- Born: January 29, 1952 (age 74)
- Occupation: Professor
- Awards: Ordre des Palmes Académiques

Academic background
- Alma mater: Alexandru Ioan Cuza University
- Thesis: Domination and Power in Max Weber's Thought (1996)
- Doctoral advisor: Petre Dumitrescu
- Influences: Max Weber

Academic work
- Discipline: Political philosophy
- Institutions: Alexandru Ioan Cuza University
- Doctoral students: Taulant Balla

= George Poede =

Romanian political philosopher and professor emeritus

George Poede is a Romanian political philosopher, professor emeritus at Alexandru Ioan Cuza University in Iași. In 2016 he was nominated by the Ministry of National Education of the Republic of France for the Ordre des Palmes Académiques.

==Academic life==
Poede was between 1979 and 1990 a university assistant in the chair of scientific socialism of the faculty of history and philosophy of Alexandru Ioan Cuza University in Iași.

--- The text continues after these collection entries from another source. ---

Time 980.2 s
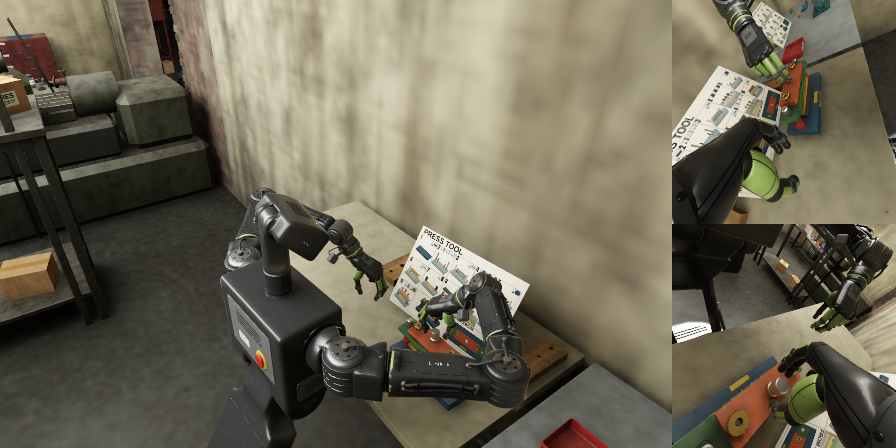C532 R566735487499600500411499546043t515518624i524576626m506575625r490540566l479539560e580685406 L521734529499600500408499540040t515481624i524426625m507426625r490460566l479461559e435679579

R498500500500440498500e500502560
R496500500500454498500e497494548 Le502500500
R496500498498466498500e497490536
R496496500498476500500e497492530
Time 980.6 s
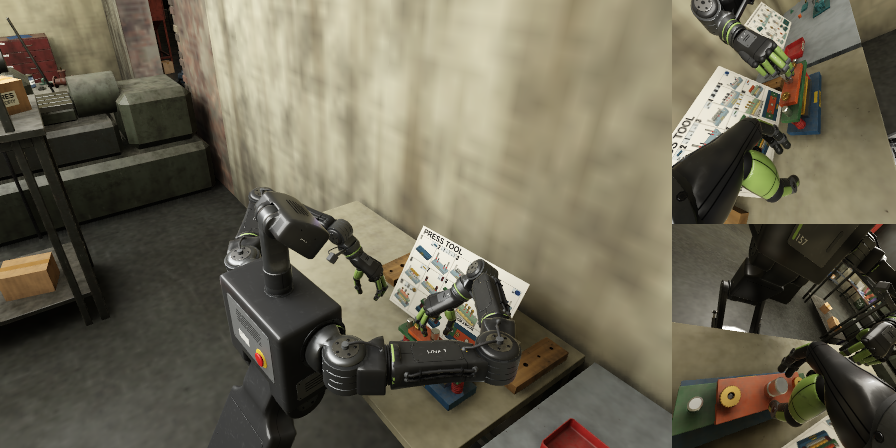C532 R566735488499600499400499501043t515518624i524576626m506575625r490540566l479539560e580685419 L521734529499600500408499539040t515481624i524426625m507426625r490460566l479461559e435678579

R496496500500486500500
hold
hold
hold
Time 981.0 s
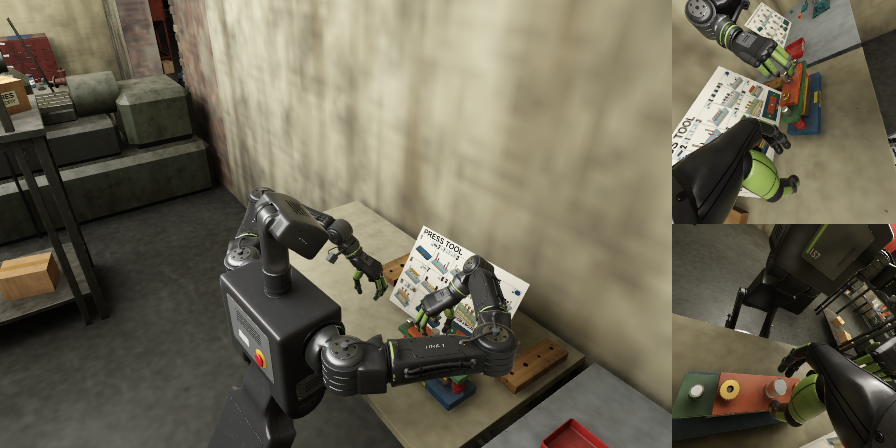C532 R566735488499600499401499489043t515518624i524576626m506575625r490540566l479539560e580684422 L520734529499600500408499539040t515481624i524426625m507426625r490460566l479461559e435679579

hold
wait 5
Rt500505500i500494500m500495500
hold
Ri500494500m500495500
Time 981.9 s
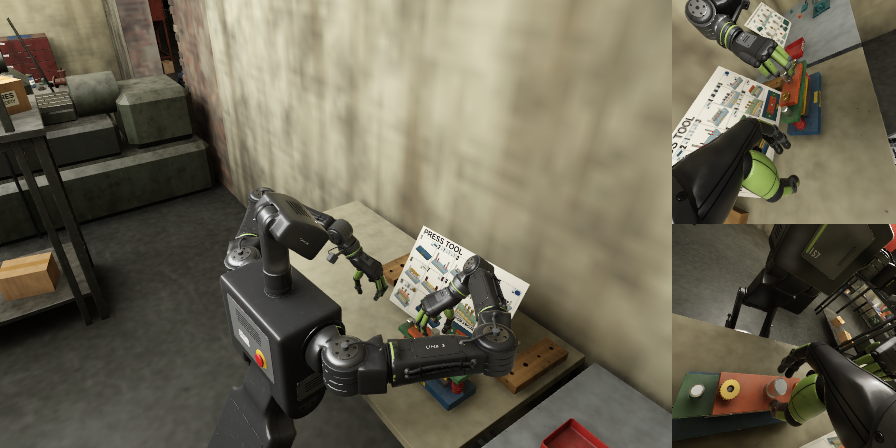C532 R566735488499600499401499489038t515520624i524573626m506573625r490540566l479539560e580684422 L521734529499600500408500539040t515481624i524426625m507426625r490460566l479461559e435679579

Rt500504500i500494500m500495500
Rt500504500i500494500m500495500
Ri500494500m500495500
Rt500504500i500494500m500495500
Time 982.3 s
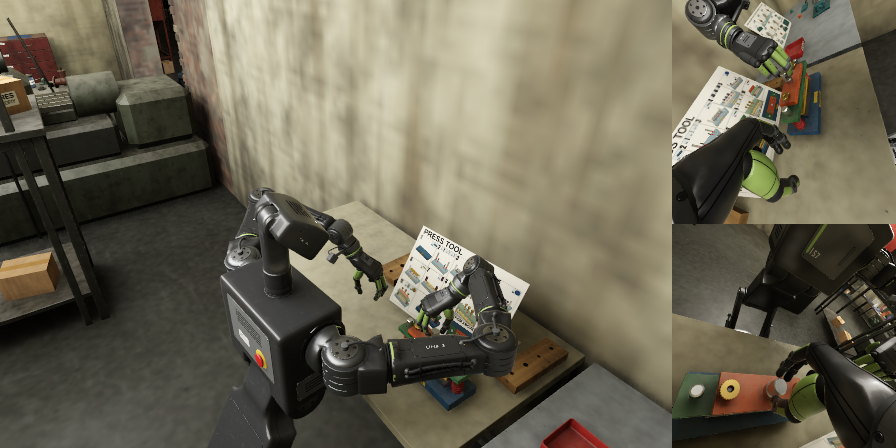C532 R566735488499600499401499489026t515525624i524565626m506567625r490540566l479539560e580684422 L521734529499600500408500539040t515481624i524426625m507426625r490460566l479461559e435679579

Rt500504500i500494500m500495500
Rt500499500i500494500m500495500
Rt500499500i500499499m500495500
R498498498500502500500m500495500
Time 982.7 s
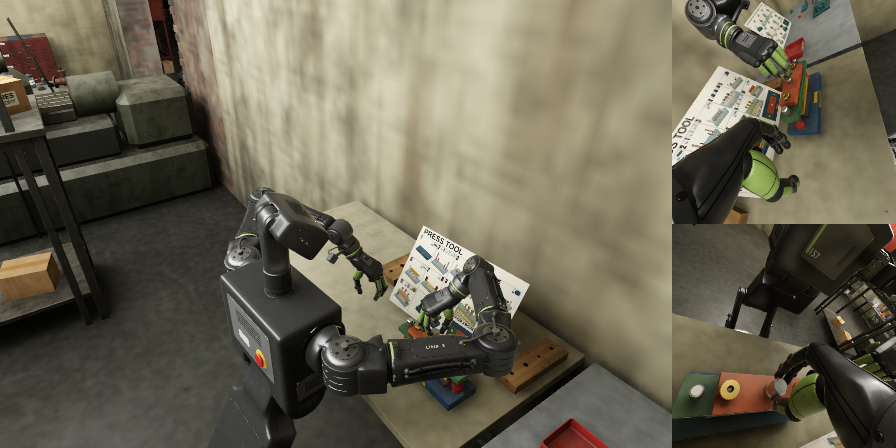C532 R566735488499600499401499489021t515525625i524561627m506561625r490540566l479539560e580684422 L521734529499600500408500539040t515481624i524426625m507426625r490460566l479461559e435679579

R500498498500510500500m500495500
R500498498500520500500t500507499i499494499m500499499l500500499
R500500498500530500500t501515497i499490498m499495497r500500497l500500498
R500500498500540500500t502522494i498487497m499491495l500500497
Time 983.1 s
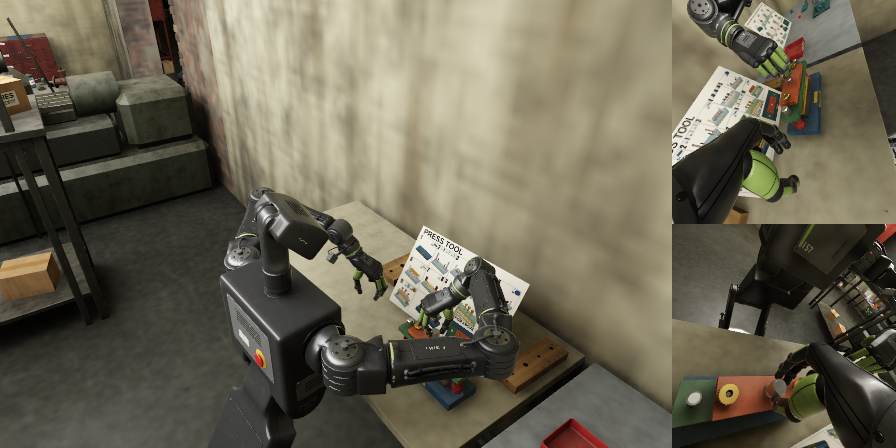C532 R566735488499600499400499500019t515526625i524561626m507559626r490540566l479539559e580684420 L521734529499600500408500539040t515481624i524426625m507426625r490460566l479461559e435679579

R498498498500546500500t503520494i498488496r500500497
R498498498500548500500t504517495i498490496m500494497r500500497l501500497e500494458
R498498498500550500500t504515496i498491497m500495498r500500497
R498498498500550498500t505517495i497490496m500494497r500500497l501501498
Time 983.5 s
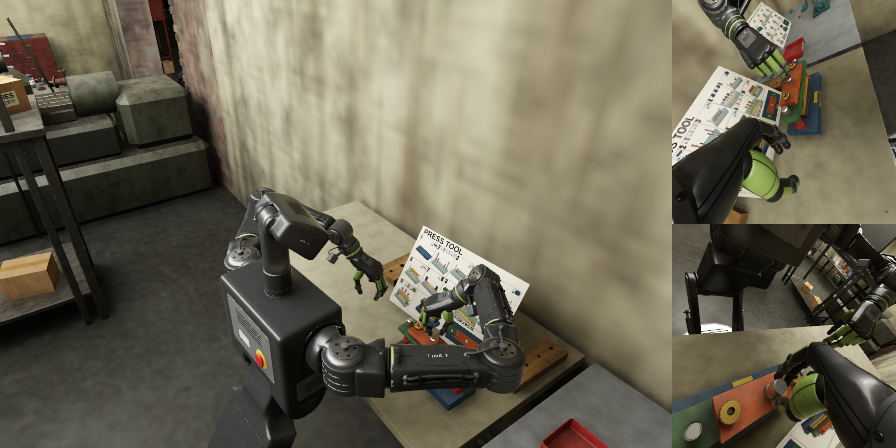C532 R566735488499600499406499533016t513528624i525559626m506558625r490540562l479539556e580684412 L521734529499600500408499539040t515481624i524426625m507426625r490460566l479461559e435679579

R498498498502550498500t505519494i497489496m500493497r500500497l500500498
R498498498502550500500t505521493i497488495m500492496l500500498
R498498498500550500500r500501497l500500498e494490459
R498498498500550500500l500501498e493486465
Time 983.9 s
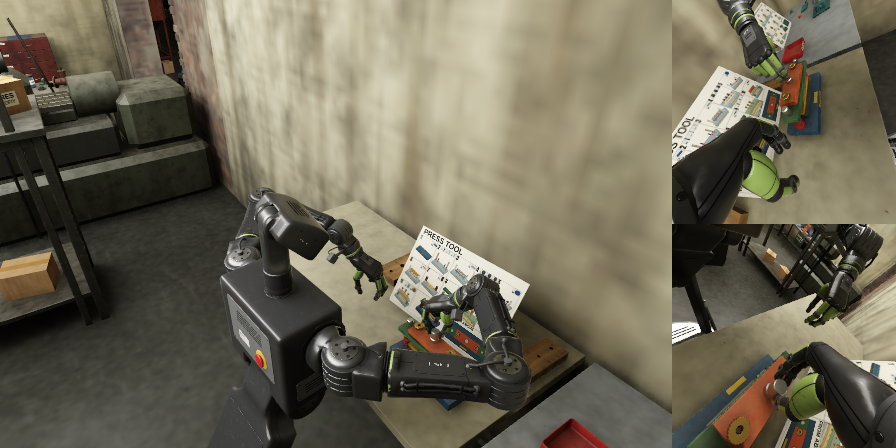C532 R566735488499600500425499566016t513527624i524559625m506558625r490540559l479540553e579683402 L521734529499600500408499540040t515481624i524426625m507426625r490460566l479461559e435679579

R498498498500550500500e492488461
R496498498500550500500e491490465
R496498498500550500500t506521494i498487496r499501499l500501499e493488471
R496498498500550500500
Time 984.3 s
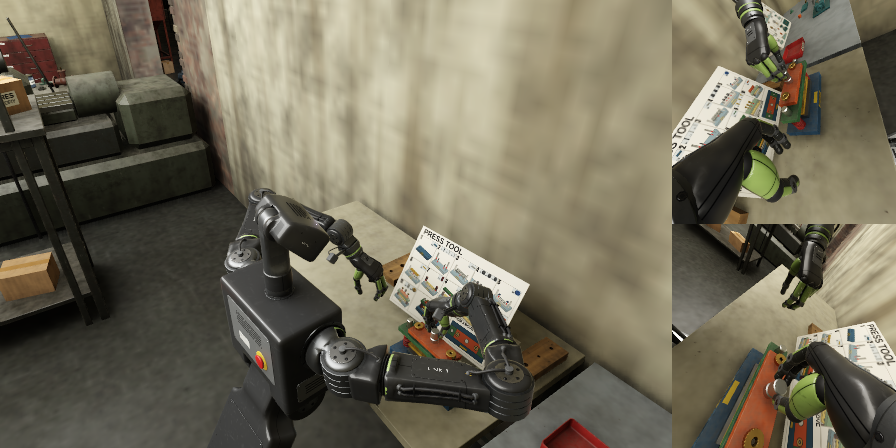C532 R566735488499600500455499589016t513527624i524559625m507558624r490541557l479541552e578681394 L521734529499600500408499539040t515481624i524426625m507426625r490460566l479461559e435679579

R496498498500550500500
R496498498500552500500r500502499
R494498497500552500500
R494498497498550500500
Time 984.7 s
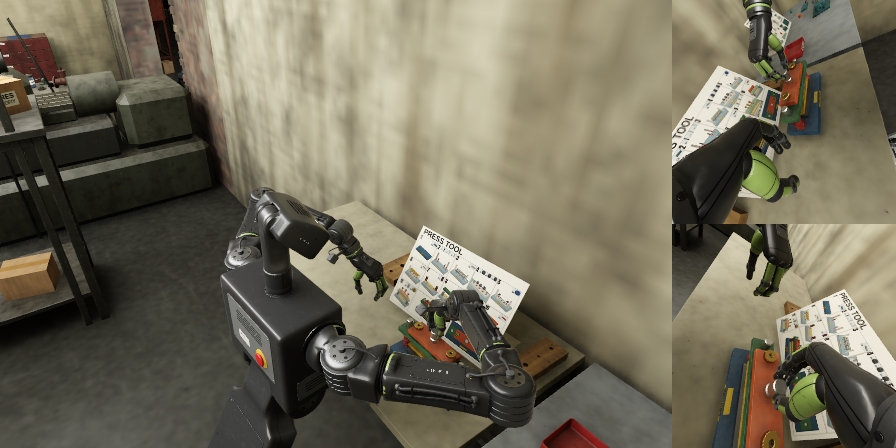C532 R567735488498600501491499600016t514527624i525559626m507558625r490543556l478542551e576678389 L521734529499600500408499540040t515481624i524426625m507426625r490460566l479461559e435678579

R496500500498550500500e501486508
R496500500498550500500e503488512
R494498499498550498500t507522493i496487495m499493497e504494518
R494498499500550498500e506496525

In 1990-91 he became a lector in the department of sociology and politics. In 1996 he earned a doctorate with a thesis on Domination and Power in Max Weber's Thought under the supervision of Petre Dumitrescu. He became associate professor in 2002 and full professor in 2006. In 2007 he obtained his habilitation to supervise doctoral research, and has supervised numerous doctorates since that time, including those of notable political figures such as Taulant Balla. In 2008 he ran for rector of Alexandru Ioan Cuza University, losing to Vasile Isan. He retired at the end of the 2016-2017 academic year. His areas of academic interest in the field of political philosophy have included the theory of knowledge and theories of power. One year after his retirement, he was granted the title of professor emeritus.